O segundo olhar que a minha mãe me lançou soou a dizes-mais-uma-dessas-e-deserdo-te-na-hora!

Comecei a ler o que me tinhas escrito quando começámos a namorar. agora são as mensagens através do telemóvel. verdadeiras provas de amor ao deitar e ao acordar. promessas entre talheres, chuva e trânsito. não te cansas. nem eu. parece que preciso de relatórios de entregue e recebido para sobreviver.
Nem sei como é que os meus pais conseguiram, à janela e ao acaso, em cartas que o meu pai lhe escrevia por entre a guerra sem saber sequer sequer se tinham chegado intactas à minha mãe. nessa altura era muito mais romântico. Talvez por ser mais incerto? Ou mais desgastante.
Era mais romântico porquê? porque as pessoas era diferentes?
Como é que o meu pai na guerra conseguia estar descansado? Peço desculpa, não imagino o que seja, mas consigo calcular que ninguém na guerra consiga estar descansado. Queria antes dizer “certo” . como é que o meu pai estava certo de que a minha mãe estaria ali (que era longe dele) quando voltasse. Podia não estar, é um facto. só esteve porque na verdade a minha mãe é uma romântica. Ou tinha paciência.
eu teria?
penso por instantes.
odeio esperar. mas se recebesse cartas das que o meu pai escrevia, tenho a certeza que além de palavras recebia com elas uma dose de paciência imortal.
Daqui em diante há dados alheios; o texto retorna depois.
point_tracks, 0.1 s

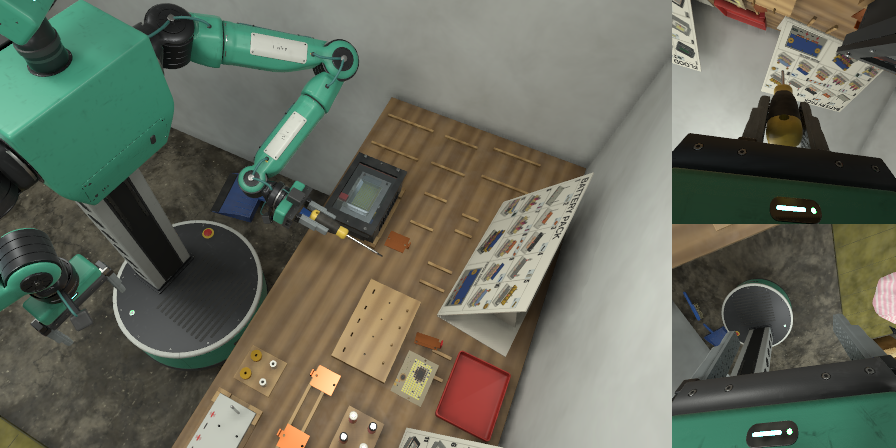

Nem hoje é certo que seja certo. e como queremos. a  mensagem ser entregue não significa de todo que ele se entregue a ti a 100%.
(certo?)

continuei a busca.
tinha uma pestana no olho.
“logo agora”
cocei, virei os olhos para cima, para baixo, para o lado e para o outro. aquele movimento de convulsões que tendemos a imitar sempre que algo nos entra para os olhos.
piscava, ardia, fechava, abria.  
corri para o espelho. e, tal como tinha dito há umas horas atrás, voltava a acontecer: quando deixamos de procurar, voilá. encontra-se, nao é?
assim que me olho ao espelho, lá estavas tu, com aquela postura de quem esteve sempre ali e eu parva não reparei.
e percorrias tudo, como se a gozar comigo por não ter reparado: as minhas pestanas, o nariz, a boca, os dentes e o queixo. estavas na minha cabeça, como quando os ceguetas procuram os óculos e passado um tempo descobrem que os deixaram onde os tinham deixado todas as outras vezes: na cabeça.
não dava para fugir nem sequer para deixar de encontrar: estavas na minha cabeça. e daqui não sais que eu não deixo.
e sei que posso perder todas as minhas outras c…objetos, mas que a ti não te perco.
dito isto, apercebi-me que também a comichão tinha deixado de me incomodar.
se calhar porque deixei de a procurar, como desculpa para esquecer qualquer outra.. coisa.

2 thoughts on “coisinho

  1. Existem sempre “coisas” que não esquecemos.
    Fiquei muito feliz que tenhas voltado a escrever. Não perdeste o jeito.